Отмеченное расхождение в оценках (вполне естественное у художников разной политической ориентации) не отменяет методологическое единство Солженицына и его оппонентов. Обе стороны стремились осмыслить истоки русской революции, обе в войне увидели одну из ее причин и писали о ней именно как о причине то ли будущего национального ренессанса, то ли будущей национальной катастрофы. Фокусируя историческую реальность на одном из полюсов (ренессанс или катастрофа), обе стороны ощутили недостаточность традиционных средств художественной типизации (и Солженицын, и советские баталисты считали себя наследниками русской реалистической традиции, в той или иной мере выполнявшими общественный заказ на «красного Льва Толстого», с реализацией этого заказа и связан сближающий их пафос «срывания всех и всяческих масок»). Обе стороны компенсировали отмеченный выше недостаток политическим мифотворчеством. Важно при этом подчеркнуть, что писали они один и тот же миф – «откуда есть пошла революция», предлагая две версии одной и той же истории. Отсюда их привязанность к одному и тому же кругу идей, исторических лиц, жизненных коллизий, отсюда характерное для обеих сторон ущемление эпики средствами публицистики.

Так, Вс.Вишневский в эпопее «Война» (1939), следуя логике революционного мифа, акцентировал внимание на обострении классовых противоречий, стихийном большевизме массы, сознательном политическом протесте пролетариата и т. п. Повествуя о жизни рабочих до войны, солдат на фронте, автор чередовал отобранные в строгом соответствии с основополагающей идеей зарисовки «с натуры» с обобщениями, прямо выражающими его политические симпатии: » Колоссальное, остро ощутимое, то скрытое, то явное влияние приобретала на заводе Российская социал-демократическая партия (большевиков). Гневные гениальные слова Ленина прередавались рабочими из уст в уста, читались ими на страницах большевистской газеты «Правда».(.14) «Упрямо, систематически, вооруженная ни с чем не сравнимым умением познавать действительность, ее законы и корни жизненных явлений, в преддверии широких исторических перспектив действовала Российская социал-демократическая рабочая партия (большевиков). Бесстрашно попирая законы империи, обращались большевики к рабочим, настойчиво и терпеливо направляя и подготавливая народ ко второй революции».(.15)

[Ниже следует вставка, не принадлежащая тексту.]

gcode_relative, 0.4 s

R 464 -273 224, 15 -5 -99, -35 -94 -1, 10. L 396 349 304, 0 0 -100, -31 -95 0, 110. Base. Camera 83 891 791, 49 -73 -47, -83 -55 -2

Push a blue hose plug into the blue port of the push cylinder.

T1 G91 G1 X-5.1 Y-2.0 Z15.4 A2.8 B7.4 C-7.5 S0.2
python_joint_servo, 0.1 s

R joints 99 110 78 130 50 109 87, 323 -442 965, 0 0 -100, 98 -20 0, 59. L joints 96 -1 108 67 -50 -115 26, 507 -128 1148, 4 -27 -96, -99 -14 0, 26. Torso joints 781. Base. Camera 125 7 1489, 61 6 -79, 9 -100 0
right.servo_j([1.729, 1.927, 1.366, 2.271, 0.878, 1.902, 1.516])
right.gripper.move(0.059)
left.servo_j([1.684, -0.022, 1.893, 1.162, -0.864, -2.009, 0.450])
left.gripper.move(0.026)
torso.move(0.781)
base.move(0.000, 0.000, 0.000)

Город, деревня, армия (флот) представали в эпопее «Война» главным образом как объекты большевистской пропаганды. Войне с Германией Вс.Вишневский противопоставлял не прекращавшуюся войну самодержавия с «наиболее опасным врагом внутренним — пролетариатом». Размышляя об отсталой промышленности, отсталой армии, не способной к успешным боевым действиям, автор снимал с повестки дня вопрос о мире: «Нужен ли был мир? Нужна ли была победа? Нет! Мир для того, чтобы вернуть в прежнее рабское состояние миллионы мобилизованных? Победа для усиления монархии и капиталистов? Нет! Нужна была другая война… (…) Народу необходимо поражение царя, ослабление существующего строя, чтобы в свою очередь перейти к войне с ним».(.16)

Участник первой мировой войны, Вс.Вишневский писал и о многочисленных жертвах, и о «героических усилиях русских войск», но упоминания о них оказывались на периферии «поэмы», где главные герои – «творцы прекраснейшей из революций» – большевики.

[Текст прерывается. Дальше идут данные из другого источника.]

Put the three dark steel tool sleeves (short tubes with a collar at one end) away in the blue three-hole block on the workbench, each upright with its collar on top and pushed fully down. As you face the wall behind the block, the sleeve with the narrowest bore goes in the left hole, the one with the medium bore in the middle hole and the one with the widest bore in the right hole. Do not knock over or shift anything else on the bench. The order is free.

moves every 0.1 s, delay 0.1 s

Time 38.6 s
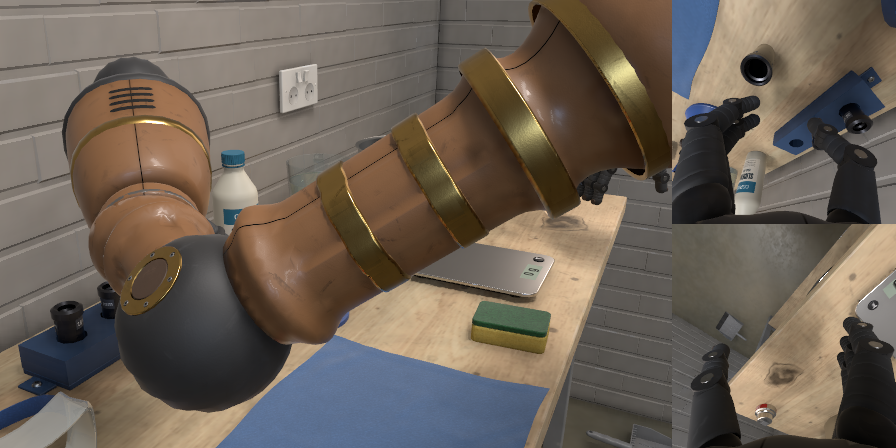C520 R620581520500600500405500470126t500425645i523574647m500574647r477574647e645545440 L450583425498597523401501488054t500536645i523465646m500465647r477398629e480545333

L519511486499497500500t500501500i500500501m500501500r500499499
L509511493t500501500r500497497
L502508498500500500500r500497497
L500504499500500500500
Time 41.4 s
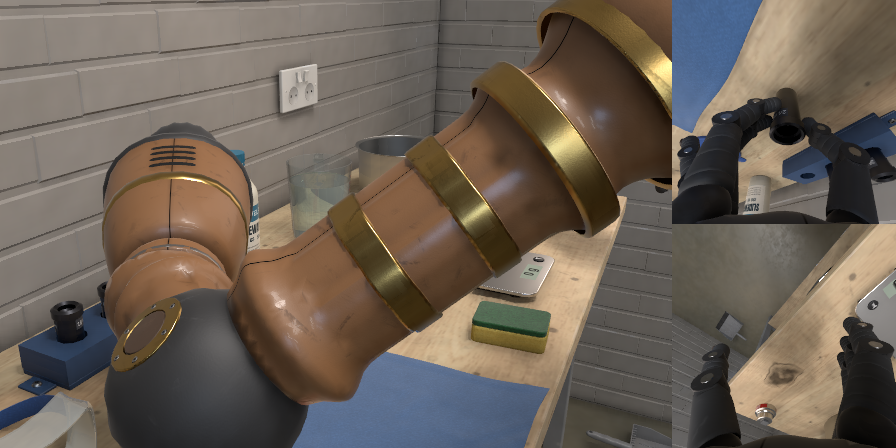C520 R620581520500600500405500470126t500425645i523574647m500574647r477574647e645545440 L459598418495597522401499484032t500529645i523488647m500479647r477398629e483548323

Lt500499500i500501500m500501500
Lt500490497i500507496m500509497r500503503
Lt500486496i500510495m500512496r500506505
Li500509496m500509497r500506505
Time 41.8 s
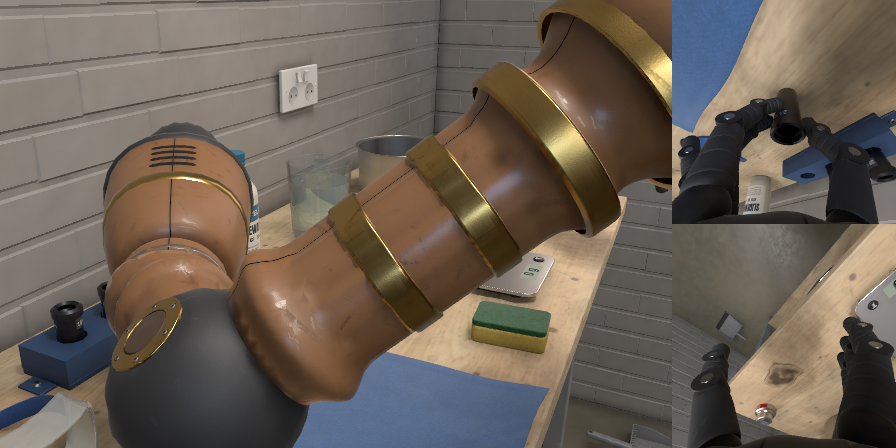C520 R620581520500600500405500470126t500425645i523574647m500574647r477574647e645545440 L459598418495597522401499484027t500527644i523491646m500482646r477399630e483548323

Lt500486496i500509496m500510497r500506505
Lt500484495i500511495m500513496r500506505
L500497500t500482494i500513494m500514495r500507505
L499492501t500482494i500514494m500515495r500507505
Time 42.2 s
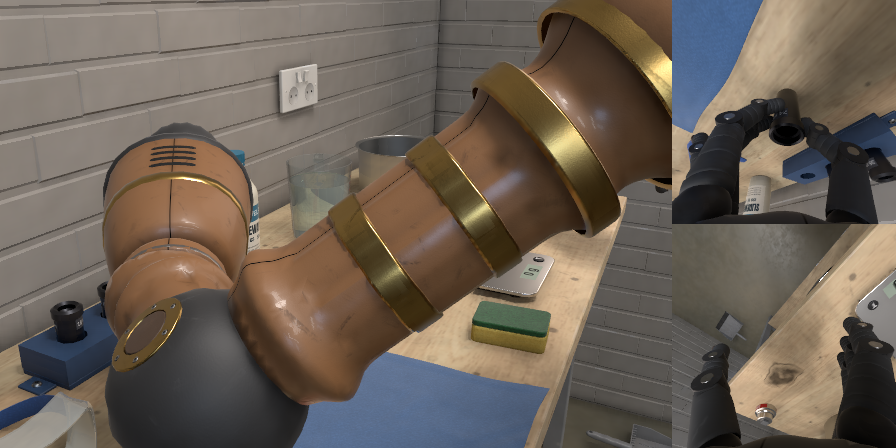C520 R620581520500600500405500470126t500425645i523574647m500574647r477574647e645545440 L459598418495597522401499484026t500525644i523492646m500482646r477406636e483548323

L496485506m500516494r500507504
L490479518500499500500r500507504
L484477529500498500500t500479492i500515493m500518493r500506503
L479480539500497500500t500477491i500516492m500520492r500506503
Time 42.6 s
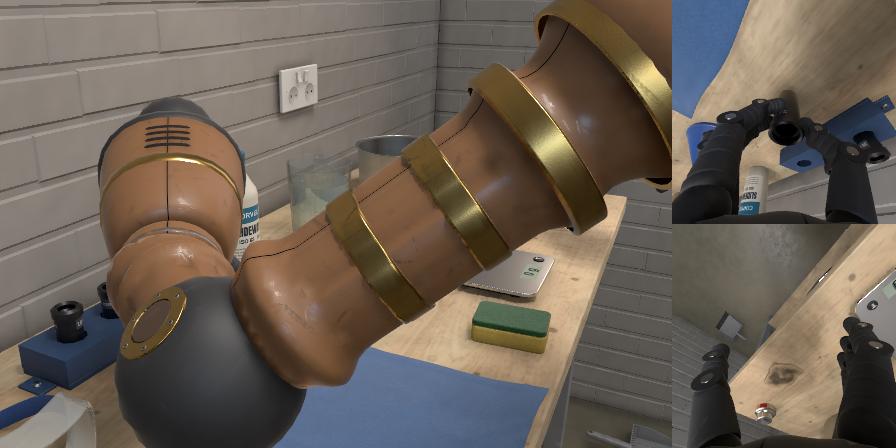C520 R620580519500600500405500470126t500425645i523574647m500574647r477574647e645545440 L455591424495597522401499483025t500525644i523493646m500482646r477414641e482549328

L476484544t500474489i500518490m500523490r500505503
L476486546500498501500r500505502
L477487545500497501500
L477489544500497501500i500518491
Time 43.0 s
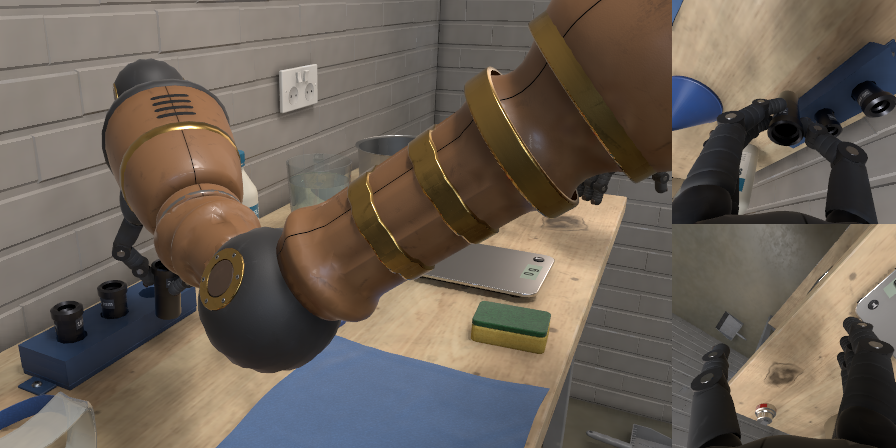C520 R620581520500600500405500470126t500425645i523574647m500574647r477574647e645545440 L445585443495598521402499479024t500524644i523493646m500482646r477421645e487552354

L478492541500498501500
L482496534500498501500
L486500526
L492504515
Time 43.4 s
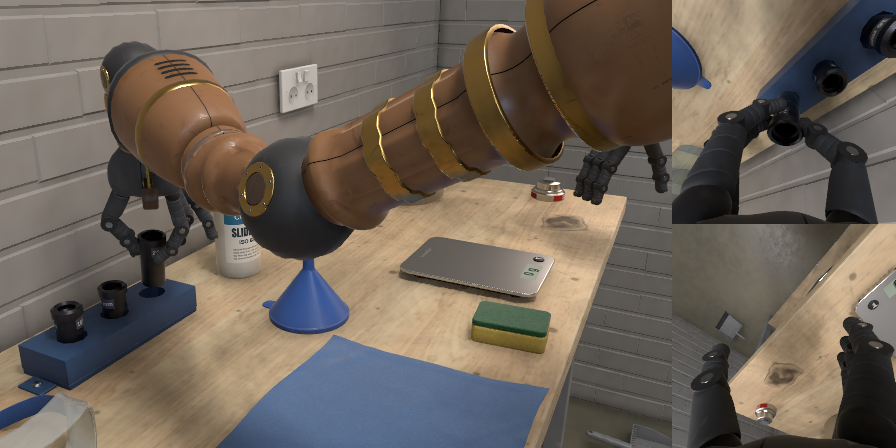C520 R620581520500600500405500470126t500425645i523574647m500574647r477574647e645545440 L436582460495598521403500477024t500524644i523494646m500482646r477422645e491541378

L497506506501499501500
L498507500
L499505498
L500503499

В системе образов «Августа четырнадцатого» революционеры также занимают значительное место. Как уже неоднократно указывалось в критике, они, по Солженицыну, бесы, неумолимо толкавшие страну в революционную бездну; они разложили фронт и тем самым способствовали военному и политическому краху России.

Если Вс.Вишневский постоянно фиксировал внимание на антагонизме высших и низших чинов, что, по его мнению, и делало политические столкновения неизбежными, то у Солженицына, напротив, солдат и офицеров связывают братские отношения, лишенные порожденных общественным неравенством конфликтов, которые могли бы разрешиться не иначе, как путем социального взрыва.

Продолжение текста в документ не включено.